We, authors of this article, have some experience in executing the program that proves the theorem, using the computerized theorem proving tools such as Gypsy to test approximately a thousand lines of code. The principle of the Gypsy utility is as follows. First, the tester puts the statements of theorems and lemmas together with blocks of code written in Gypsy (one of the variants of Pascal). Then the proof of theorems embedded in Gypsy verifies whether the block of code correctly executes all the statements formulated in the theorems and lemmas. The algorithm, the correctness of which was checked and proven with the help of this formal verification tool, is known as Collision Avoidance (collisions exception). Currently, this algorithm is implemented in the computer systems of the US Federal Aviation Agency to coordinate an aircraft how to avoid threatening collisions. To achieve this goal, radio beacons are installed on aircraft, as well as on high buildings and mountains. These beacon beacons transmit digital packets containing data on such dynamic flight characteristics as altitude, speed and direction of flight. Based on mathematical models of flight dynamics, simulation modeling is performed for data from received digital packages, the purpose of which is to determine the probability of a collision, as well as to develop the necessary tactics to prevent collisions. These data are automatically and preliminarily transmitted to the aircraft with intersecting flight trajectories and help to prevent collision.

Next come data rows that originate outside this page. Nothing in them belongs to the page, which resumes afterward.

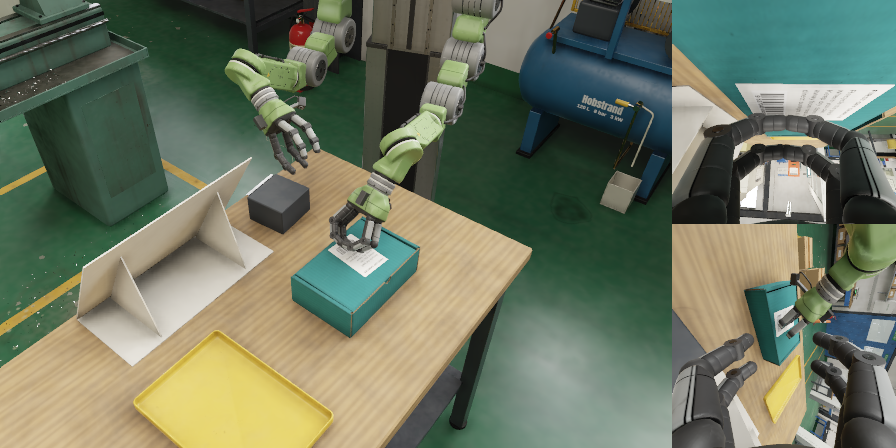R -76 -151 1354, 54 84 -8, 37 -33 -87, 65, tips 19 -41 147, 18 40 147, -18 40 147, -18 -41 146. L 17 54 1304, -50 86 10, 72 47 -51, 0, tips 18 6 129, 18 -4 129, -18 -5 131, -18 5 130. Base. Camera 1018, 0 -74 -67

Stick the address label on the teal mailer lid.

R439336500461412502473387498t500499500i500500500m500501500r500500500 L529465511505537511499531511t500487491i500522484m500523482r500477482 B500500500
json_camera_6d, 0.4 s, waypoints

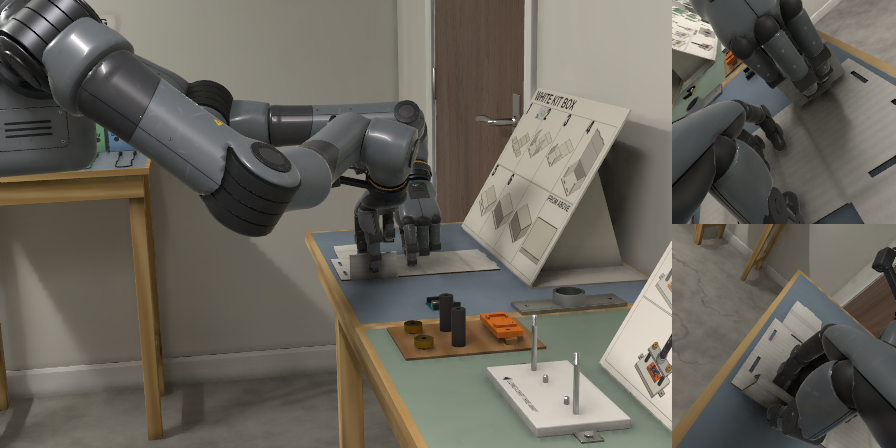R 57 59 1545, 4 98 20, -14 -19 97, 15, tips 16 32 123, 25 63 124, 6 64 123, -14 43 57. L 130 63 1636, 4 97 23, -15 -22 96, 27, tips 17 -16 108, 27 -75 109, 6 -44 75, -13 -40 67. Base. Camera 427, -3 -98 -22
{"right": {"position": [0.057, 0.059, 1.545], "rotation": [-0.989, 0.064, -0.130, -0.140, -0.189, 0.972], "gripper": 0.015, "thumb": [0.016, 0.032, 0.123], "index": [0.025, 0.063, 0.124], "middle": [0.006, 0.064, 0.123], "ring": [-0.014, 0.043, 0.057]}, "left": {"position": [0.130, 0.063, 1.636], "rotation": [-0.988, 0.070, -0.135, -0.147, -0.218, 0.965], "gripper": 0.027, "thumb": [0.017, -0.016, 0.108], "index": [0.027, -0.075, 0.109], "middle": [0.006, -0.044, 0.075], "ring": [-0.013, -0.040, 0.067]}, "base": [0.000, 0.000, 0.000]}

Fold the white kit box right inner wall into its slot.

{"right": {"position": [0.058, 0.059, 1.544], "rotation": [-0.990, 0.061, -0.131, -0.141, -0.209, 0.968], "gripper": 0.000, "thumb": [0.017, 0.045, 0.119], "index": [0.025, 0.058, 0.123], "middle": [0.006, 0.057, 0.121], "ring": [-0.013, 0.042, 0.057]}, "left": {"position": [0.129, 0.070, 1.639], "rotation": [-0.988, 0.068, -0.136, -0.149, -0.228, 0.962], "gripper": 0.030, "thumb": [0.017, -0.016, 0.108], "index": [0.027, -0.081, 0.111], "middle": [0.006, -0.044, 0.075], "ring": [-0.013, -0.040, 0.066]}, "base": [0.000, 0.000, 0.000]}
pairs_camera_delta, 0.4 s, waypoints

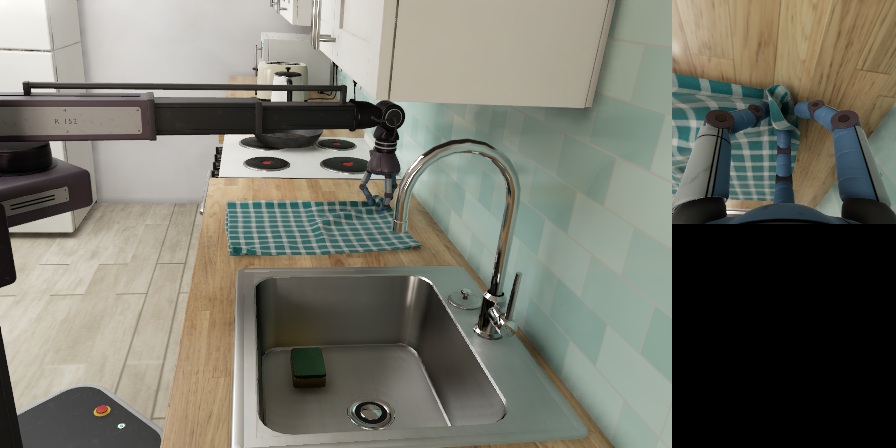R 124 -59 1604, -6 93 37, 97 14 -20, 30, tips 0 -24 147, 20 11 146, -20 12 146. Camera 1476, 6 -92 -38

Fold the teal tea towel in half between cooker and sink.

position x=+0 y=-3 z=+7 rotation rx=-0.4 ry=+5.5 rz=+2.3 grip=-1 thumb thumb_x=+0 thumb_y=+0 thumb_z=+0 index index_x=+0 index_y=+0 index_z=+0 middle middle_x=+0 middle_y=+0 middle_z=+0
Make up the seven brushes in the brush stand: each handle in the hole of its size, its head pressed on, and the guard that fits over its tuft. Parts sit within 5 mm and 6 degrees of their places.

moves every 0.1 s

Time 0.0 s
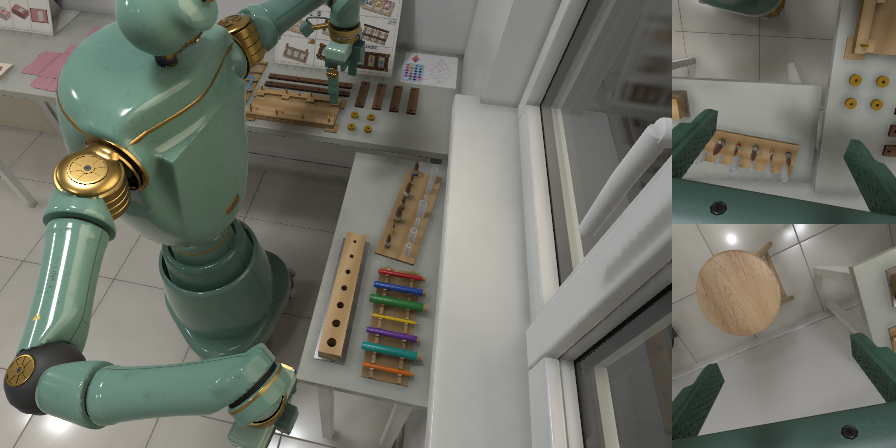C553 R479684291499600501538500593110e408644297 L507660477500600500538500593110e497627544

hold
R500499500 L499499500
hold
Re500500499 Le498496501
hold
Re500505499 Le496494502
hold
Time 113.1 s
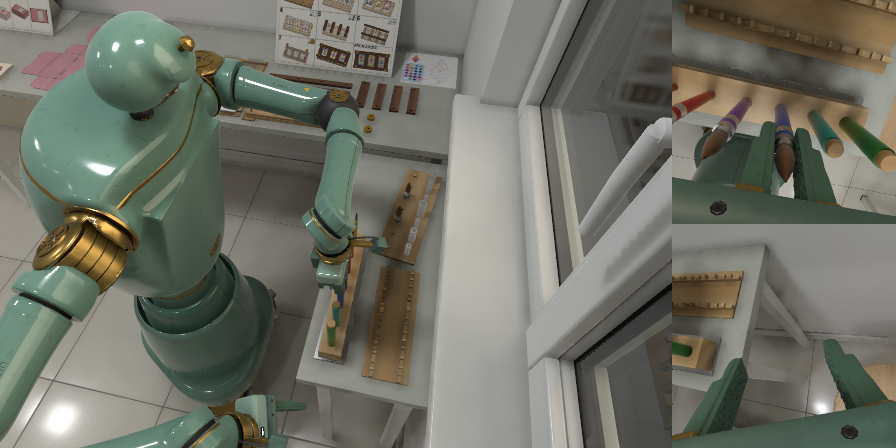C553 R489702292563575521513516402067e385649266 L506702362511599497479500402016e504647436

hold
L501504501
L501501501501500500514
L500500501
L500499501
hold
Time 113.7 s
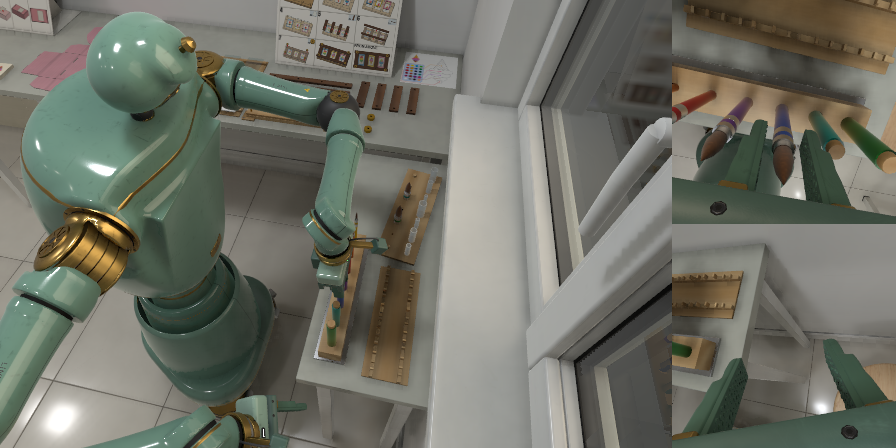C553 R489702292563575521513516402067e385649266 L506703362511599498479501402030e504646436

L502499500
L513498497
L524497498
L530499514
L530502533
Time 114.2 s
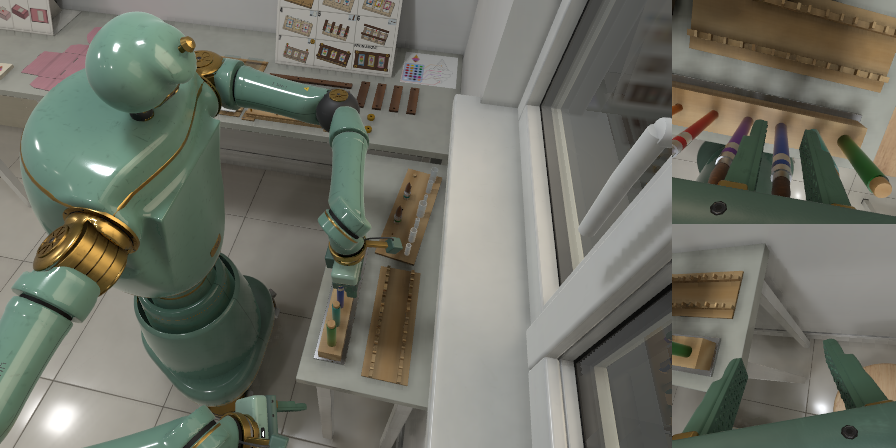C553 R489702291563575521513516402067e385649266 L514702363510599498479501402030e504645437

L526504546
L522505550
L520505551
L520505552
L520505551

Thus, it is obvious that the code of the collision avoidance algorithm must be correct, and provably correct.
It is always reasonable to use professional services automation software which helps to manage development projects, people, funds with one view of the client.

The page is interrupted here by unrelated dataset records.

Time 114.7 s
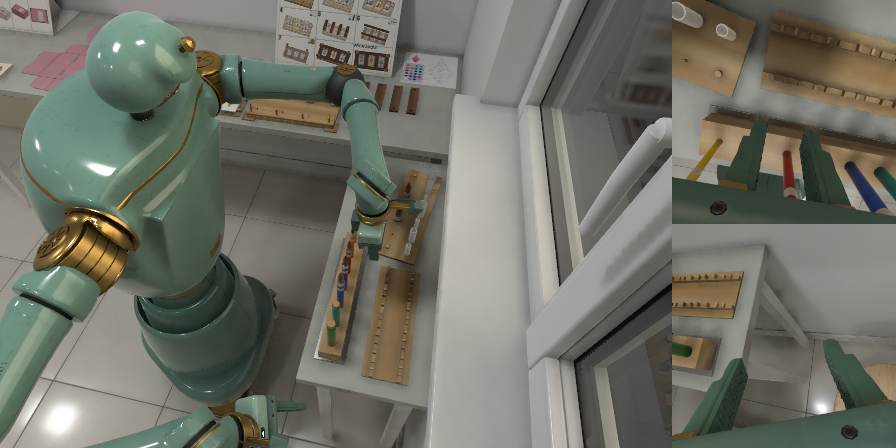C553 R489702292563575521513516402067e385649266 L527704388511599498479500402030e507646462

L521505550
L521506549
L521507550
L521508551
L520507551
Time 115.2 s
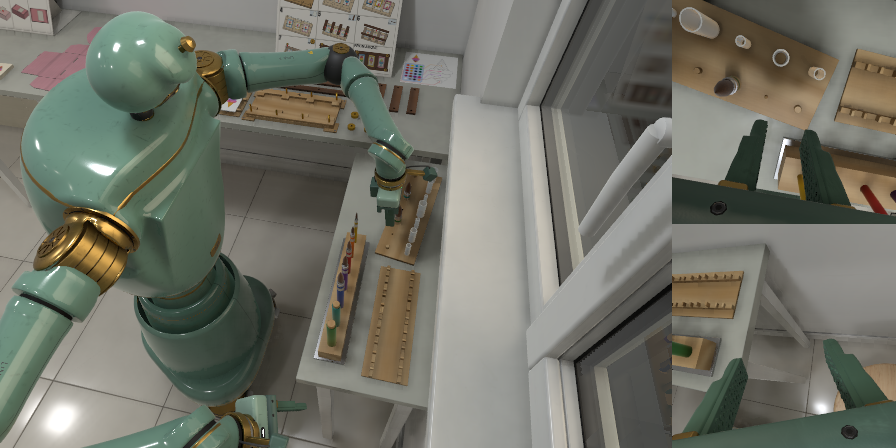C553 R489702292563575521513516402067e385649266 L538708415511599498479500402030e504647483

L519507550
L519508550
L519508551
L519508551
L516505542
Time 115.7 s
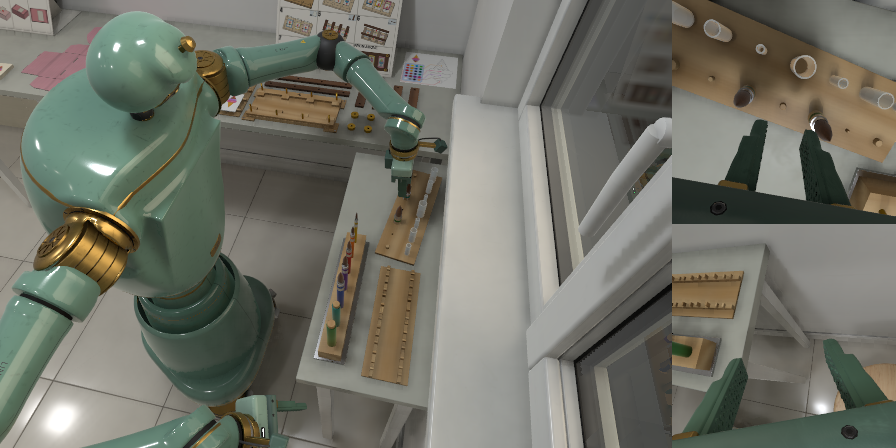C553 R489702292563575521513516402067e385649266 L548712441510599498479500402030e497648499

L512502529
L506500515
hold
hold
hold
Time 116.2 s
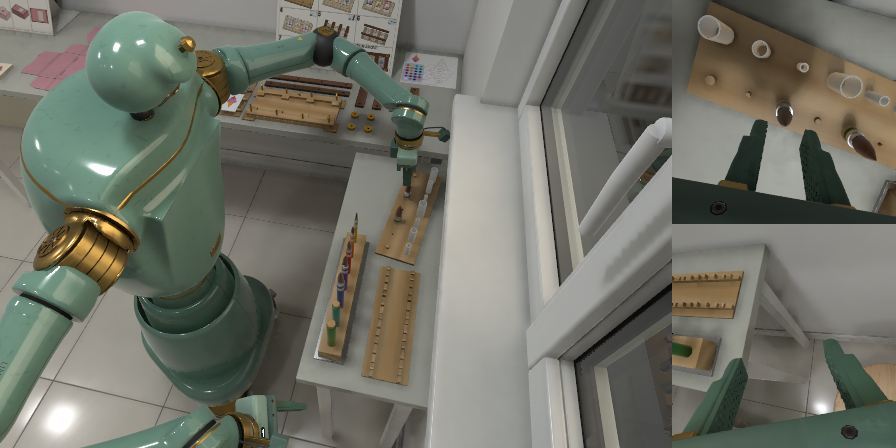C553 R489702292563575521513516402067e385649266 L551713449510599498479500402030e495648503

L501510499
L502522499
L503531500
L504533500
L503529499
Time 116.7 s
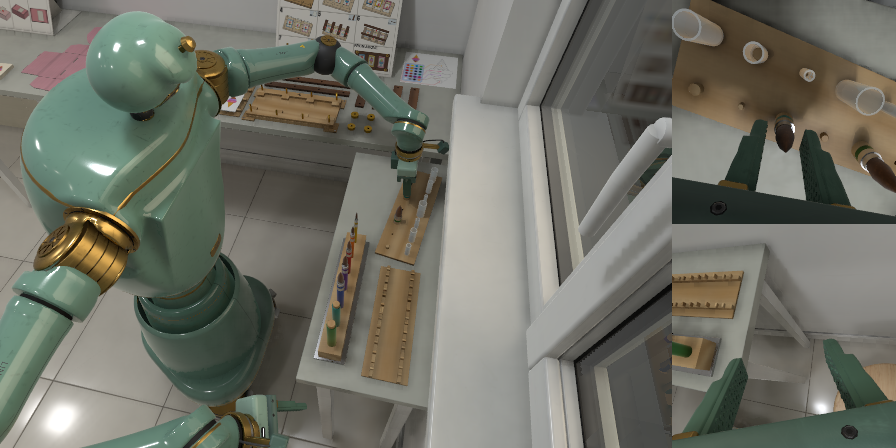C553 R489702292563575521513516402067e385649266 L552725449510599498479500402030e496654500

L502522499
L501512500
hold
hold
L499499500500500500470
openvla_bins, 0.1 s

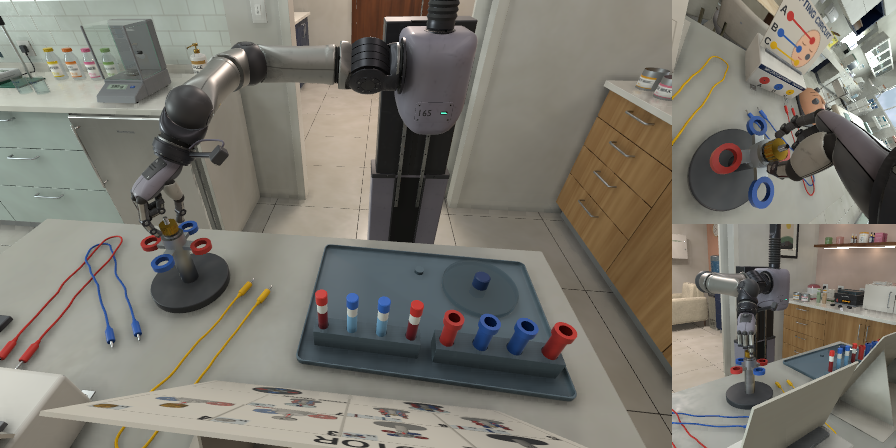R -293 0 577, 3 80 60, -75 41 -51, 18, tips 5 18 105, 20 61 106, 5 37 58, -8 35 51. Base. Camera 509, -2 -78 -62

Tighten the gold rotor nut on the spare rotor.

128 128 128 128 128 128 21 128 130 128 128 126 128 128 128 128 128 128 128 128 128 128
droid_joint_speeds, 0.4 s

Initially, the collision avoidance program was translated into the Gypsy language, and theorems were formulated for each block of code. Then, using the Gypsy capabilities to prove the theorems, it was established that all theorems in the code are implemented. During the process, one software error was detected, after which corresponding corrections were made to the source code. The process was painless and really effective.
Test automation tools
There are many automated static testing tools. Most of them are specialized tools, and not one universal tool that could be used in all cases. Another distinguishing feature of these static testing tools is that they are language dependent. Detection of errors in the source language or in the documentation language involves the allocation of errors, including spelling, syntactic errors, errors associated with undefined variables and pointers, unclosed program constructs, undefined references, including Internet addresses, etc.